Appellee instituted this suit in the District Court of Dallam County to recover damages for the negligent failure to seasonably deliver the following telegram: "12/2/1906. To Claude Hudson, Dalhart, Texas. Grandpa died yesterday; come at once, Dublin; heart failure. R. H. Etheridge, Wilson, Texas." The wife of appellee was the daughter of the grandpa named in the message and R. H. Etheridge was a son.

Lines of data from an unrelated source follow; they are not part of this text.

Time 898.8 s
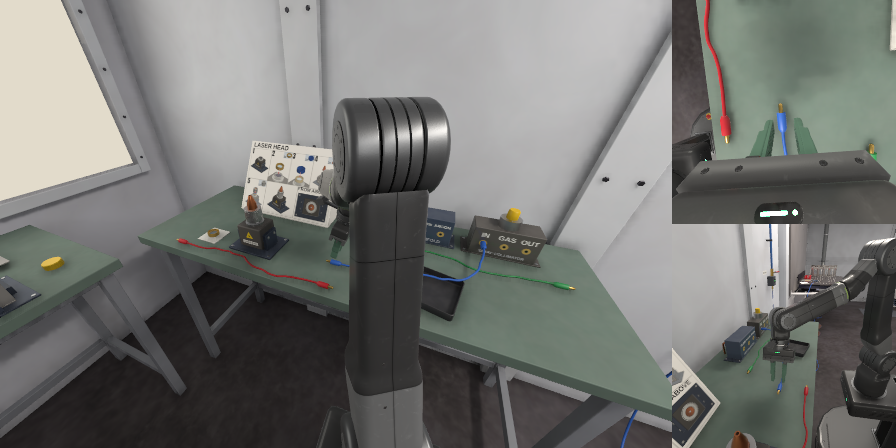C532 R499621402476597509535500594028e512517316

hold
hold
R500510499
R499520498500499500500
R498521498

The evidence warrants the conclusion that the deceased, J. H. Etheridge, died about 5 p.m. on the evening of December 1, 1906; that the message given was delivered to appellant's agent for transmission at the town of Dublin, Texas, about 7:30 or 8 o'clock a. m. December 2d; that the telegram was not delivered to appellee, who was well known in the town of Dalhart, until about 6 p. m. on December 2d — too late to enable appellee's wife to leave Dalhart for Dublin on a passenger train scheduled to leave for Fort Worth about 1:30 p. m. Appellee's wife took the earliest train leaving Dalhart thereafter, about 4 o'clock a. m. of December 3d, arriving at Dublin about 2:30 o'clock on the afternoon of the 4th day of December, 1906, from which place she proceeded overland some fifteen miles to Wilson, but too late to attend her father's funeral. The trial resulted in a verdict and judgment in appellee's favor for the sum of five hundred dollars.

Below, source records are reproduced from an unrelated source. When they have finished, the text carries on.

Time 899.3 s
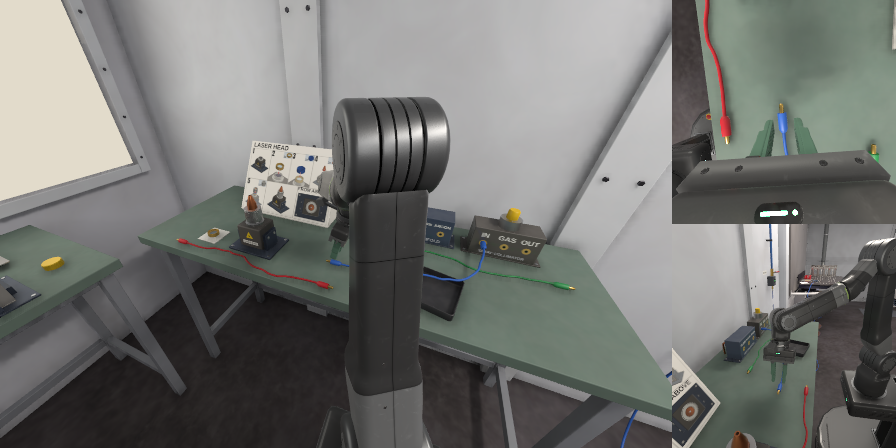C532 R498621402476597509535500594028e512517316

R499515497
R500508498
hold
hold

We think the evidence authorized the finding in appellee's favor on the issue of negligence, but error is assigned to the action of the court in overruling objections to the following question and answer of Mrs. Dora Hudson, wife of Claude Hudson, while testifying, viz.: "Q. Making the same kind of connections as you made, if you had gotten off on the evening train would you have gotten there in time to attend your father's funeral? A. Yes." To which question and answer the defendant objected for the reasons, among others, "that the answer of the witness was manifestly her opinion, not based upon any state of facts, and in the very nature of things was but a supposition of hers," etc.
The answer of the witness above quoted is evidently a conclusion, and constitutes substantially the only evidence of a possibility that Mrs. Dora Hudson could have arrived at the place of her father's burial in time had the telegram been delivered, as it ought to have been done, early enough in the forenoon of December 2d to have enabled her to take the southbound train leaving Dalhart about 1:30 p. m. of that day; and the majority have concluded that if the answer was admissible at all, under the circumstances and in the absence of the facts upon which the witness based her conclusion, which they are inclined to doubt, it at least is insufficient to support a verdict in appellee's favor, which is made the basis of a subsequent assignment.

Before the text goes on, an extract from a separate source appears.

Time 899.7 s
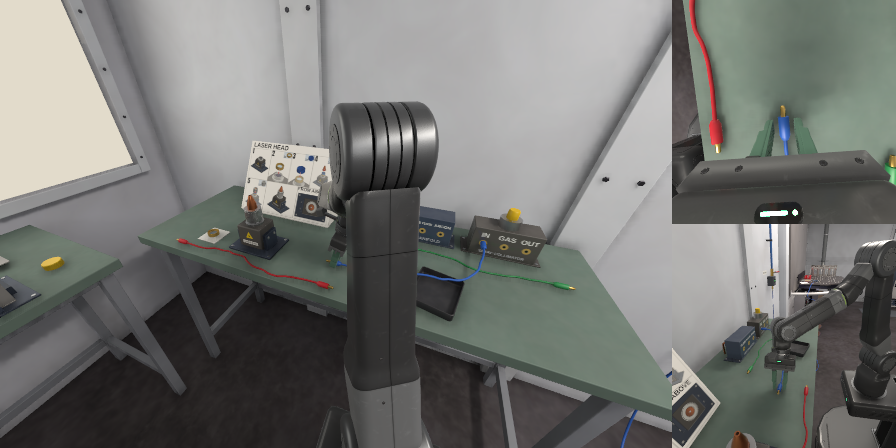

Mrs. Hudson, after stating that she took the train at Dalhart about 4 a. m., December 3d, testified that: "I went as straight from Dalhart to Dublin as I could go, and went over the Ft. Worth Denver Railroad from Dalhart to Ft. Worth and over the Santa Fe and Houston Texas Central from Ft. Worth to Dublin. . . . When I reached Dublin on the evening of December 4th, at about 2:30 o'clock, *Page 240 I got a buggy and team and went out to my brother R. H. Etheridge's, and got there about six o'clock in the evening. My father was buried at Carrolton, about four or five miles away from where my brother lived at Wilson; I went to his grave after I got to my brother's."
R. H. Etheridge, after stating that his father had died on the evening of December 1st, and that he had prepared the telegram in question for transmission, testified that: "J. H. Etheridge was buried at Carrolton, Hamilton County, Texas, on the evening of the third day of December, 1906. The burial was deferred from the second to the third day of the month awaiting the arrival of Mrs. Dora Hudson, wife of Claude Hudson and daughter of said J. H. Etheridge. . . . Mrs. Dora Hudson, in response to the telegram, arrived at Dublin over the Texas Central about 1 o'clock, and arrived at my house late in the evening of the same day, which was on the fourth of December, 1906, and the day after the funeral of said J. H. Etheridge." On cross-examination he stated that his father was in his seventieth year and had been ill for about two years; that he died very suddenly, his disease being, as diagnosed by the attending physician, "dropsy of the heart," and further testified: "I can not state of my own knowledge the time of the arrival of Dora Hudson at Dublin, and can only say from her statement to me about the matter. I was not at Dublin to meet her, but had parties there to meet her until Sunday night. . . . I did not receive a message from Claude Hudson at any time concerning the death of my father. We waited to bury my father as long as the circumstances would permit, and not having heard from my sister, did not know that she was coming at all."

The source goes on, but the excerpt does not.